The full review appears at In These Times:
What might Iraq look like a century from now? That question is the organizing premise of Iraq + 100, a new short-story collection edited by award-winning Iraqi writer and filmmaker Hassan Blasim. As Blasim notes in his introduction, futuristic fiction isn’t a standard form for Iraqi prose—typically, it tends toward grim contemporary realism, historical fiction or what translates as “political fantasy”: political fiction with elements of magical realism. Even Ahmed Saadawi’s boundary-breaking Frankenstein in Baghdad, forthcoming in English next year, is firmly grounded in the present.
As such, Iraq + 100 won’t tell American readers much about the broader trends in Iraqi literature. But it might well stretch the imaginations of those accustomed to seeing Iraq as a place of endless violence. An avowed literary outlier, Blasim has long been interested in new possibilities of form and literary cross-pollination. In 2013, he and Comma Press began commissioning stories for Iraq + 100, set 100 years after George W. Bush’s declaration of “mission accomplished.” Though futuristic, the resulting works can’t all be called science fiction; some are noir, romance or satire.
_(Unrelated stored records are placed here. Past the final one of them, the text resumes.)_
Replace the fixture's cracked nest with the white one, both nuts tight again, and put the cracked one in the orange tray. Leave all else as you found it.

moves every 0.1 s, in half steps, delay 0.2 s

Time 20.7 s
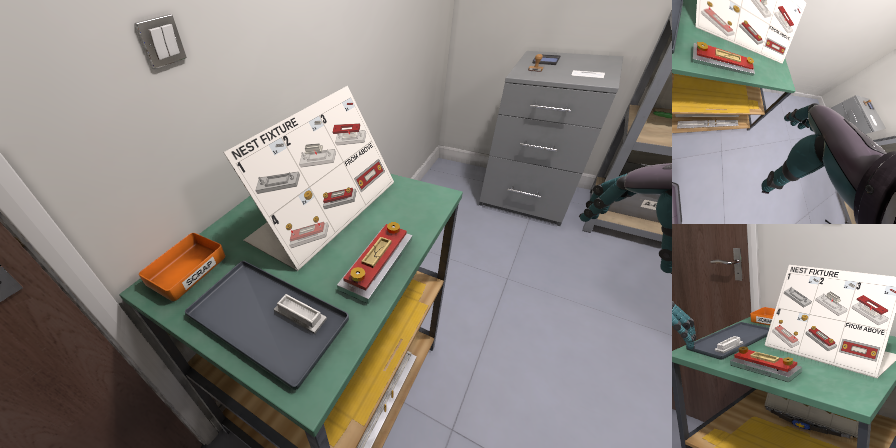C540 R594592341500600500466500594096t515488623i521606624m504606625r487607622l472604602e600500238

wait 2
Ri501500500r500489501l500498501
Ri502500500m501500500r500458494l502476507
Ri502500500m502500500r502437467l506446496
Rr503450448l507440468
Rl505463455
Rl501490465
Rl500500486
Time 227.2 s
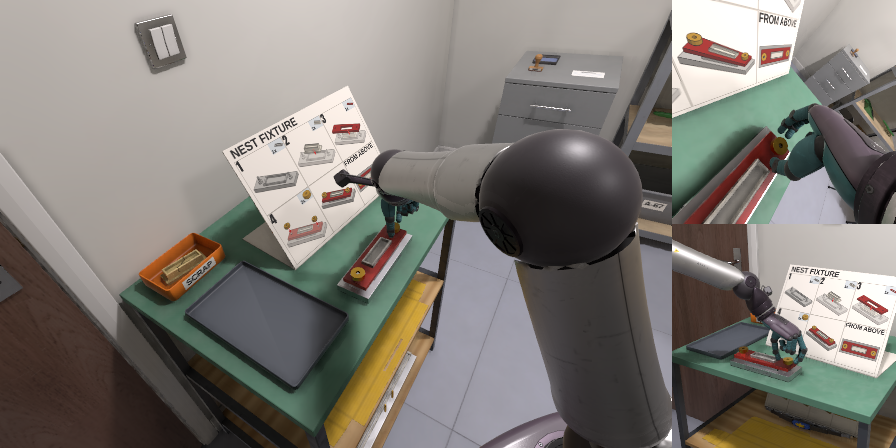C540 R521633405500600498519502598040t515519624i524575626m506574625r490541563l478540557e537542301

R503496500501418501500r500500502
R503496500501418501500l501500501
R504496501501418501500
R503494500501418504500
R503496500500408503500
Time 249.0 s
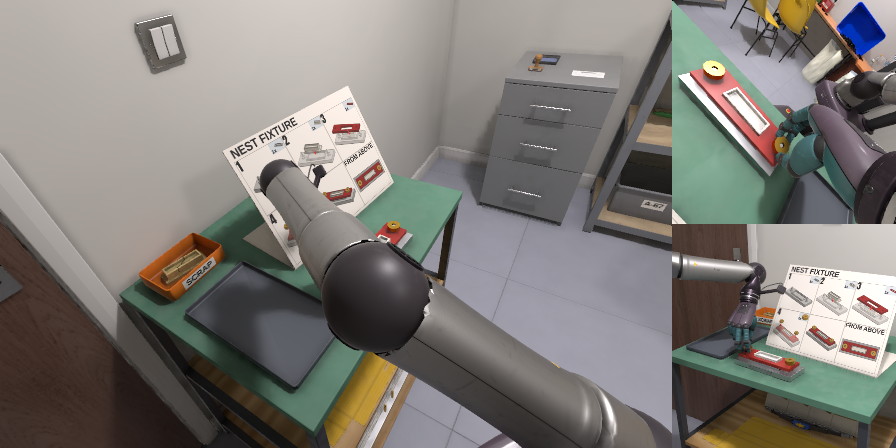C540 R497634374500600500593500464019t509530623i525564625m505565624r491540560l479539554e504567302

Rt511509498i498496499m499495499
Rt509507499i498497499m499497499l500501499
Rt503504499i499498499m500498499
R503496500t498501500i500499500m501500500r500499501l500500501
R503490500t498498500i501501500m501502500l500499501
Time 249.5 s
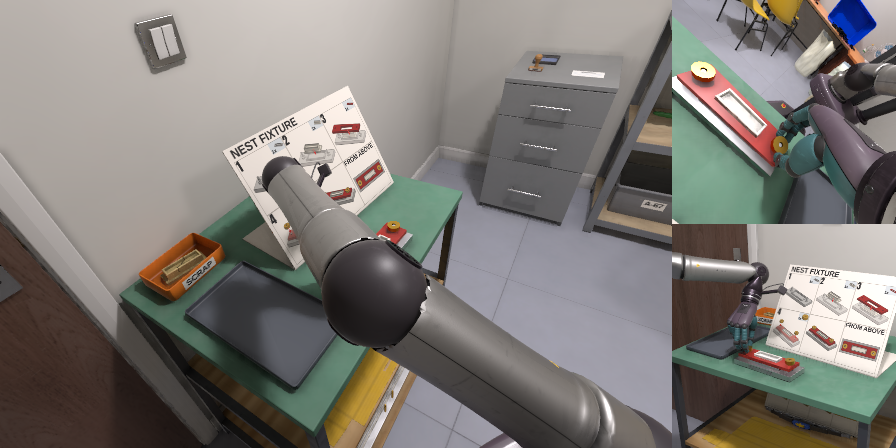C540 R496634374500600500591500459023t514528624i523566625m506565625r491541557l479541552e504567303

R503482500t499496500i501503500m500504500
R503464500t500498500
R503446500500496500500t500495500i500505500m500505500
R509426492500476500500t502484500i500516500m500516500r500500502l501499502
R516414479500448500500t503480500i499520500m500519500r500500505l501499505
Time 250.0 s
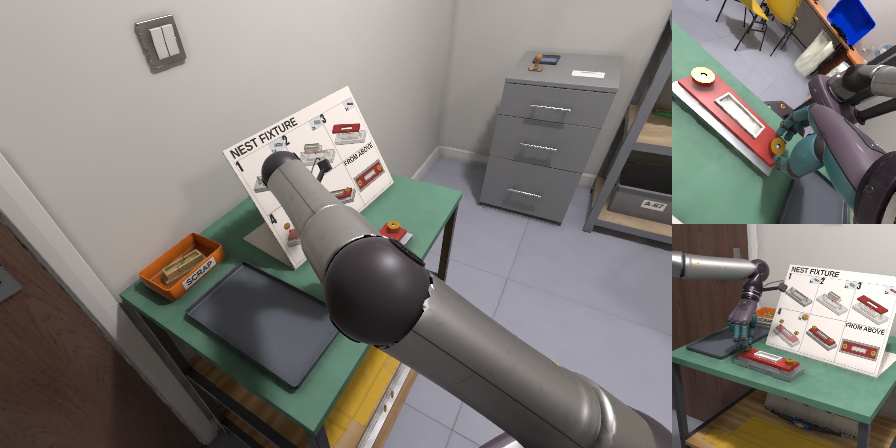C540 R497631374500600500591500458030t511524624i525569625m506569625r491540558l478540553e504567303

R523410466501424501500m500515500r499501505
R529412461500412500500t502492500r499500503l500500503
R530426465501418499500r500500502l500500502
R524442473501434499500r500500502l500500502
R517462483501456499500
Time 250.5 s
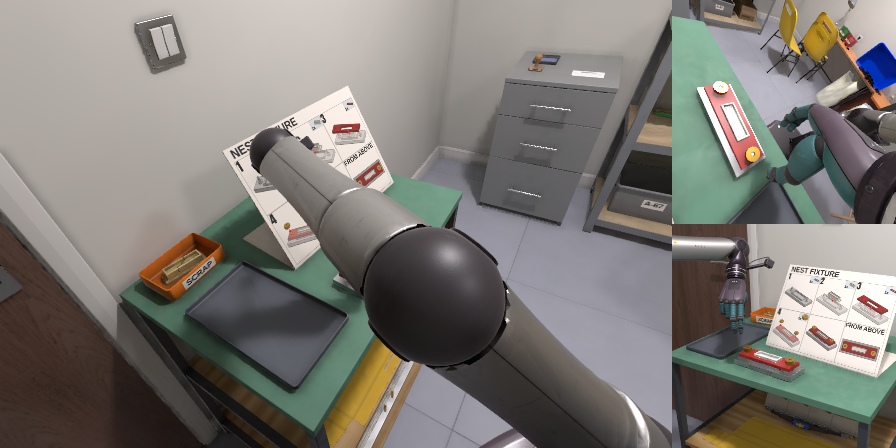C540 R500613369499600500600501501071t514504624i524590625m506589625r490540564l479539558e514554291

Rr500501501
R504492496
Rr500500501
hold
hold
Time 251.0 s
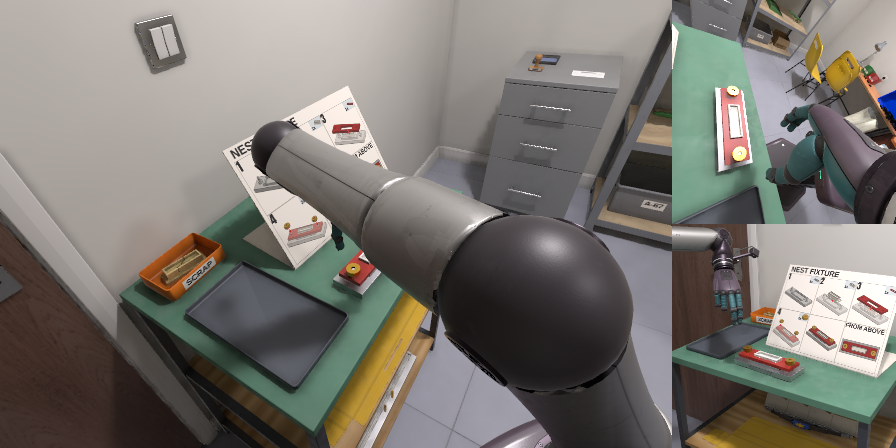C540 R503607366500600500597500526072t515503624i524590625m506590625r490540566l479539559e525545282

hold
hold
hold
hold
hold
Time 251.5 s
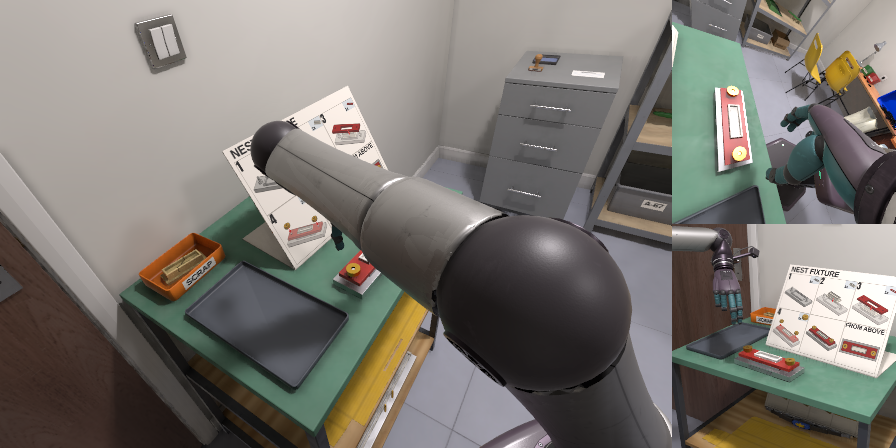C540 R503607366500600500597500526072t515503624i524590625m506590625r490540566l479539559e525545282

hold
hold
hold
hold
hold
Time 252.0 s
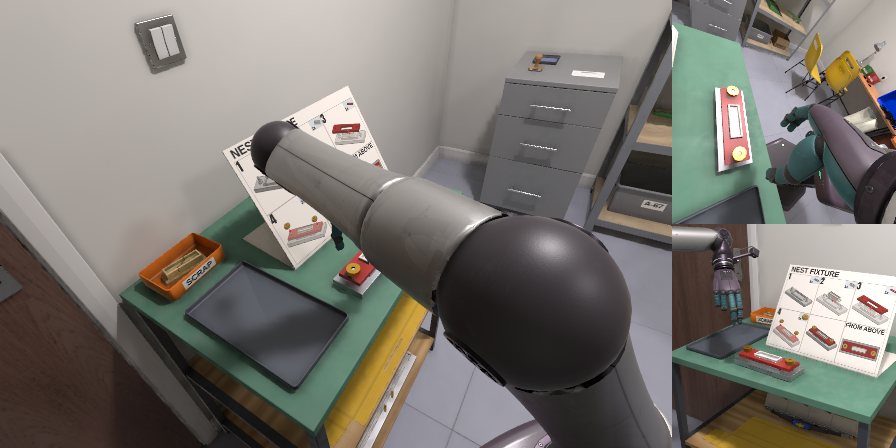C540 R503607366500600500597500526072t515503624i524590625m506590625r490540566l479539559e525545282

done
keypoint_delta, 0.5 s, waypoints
Each version of the year 2103 has a different flavor. In Ibrahim al-Marashi’s “Najufa,” terrorism has moved to America, where we find the humorously named “CAKA, the Christian Assembly of Kansas and Arkansas.” “Kahramana,” by the pseudonymous Anoud, is the only story that imagines a future U.S./NATO presence in Iraq. Here, the titular Kahramana escapes from the Islamic Empire just before her marriage to its leader, a man whom the state newspaper refers to as “the great, the brave lion, the sword of Allah, Amir Mullah Hashish.” The Westerners make a big show of the beautiful Kahramana, putting her on a billboard and giving her a “Courageous Women’s Award.” But in the end, the fickle media forget her and her bid for asylum in the U.S. is quietly rejected.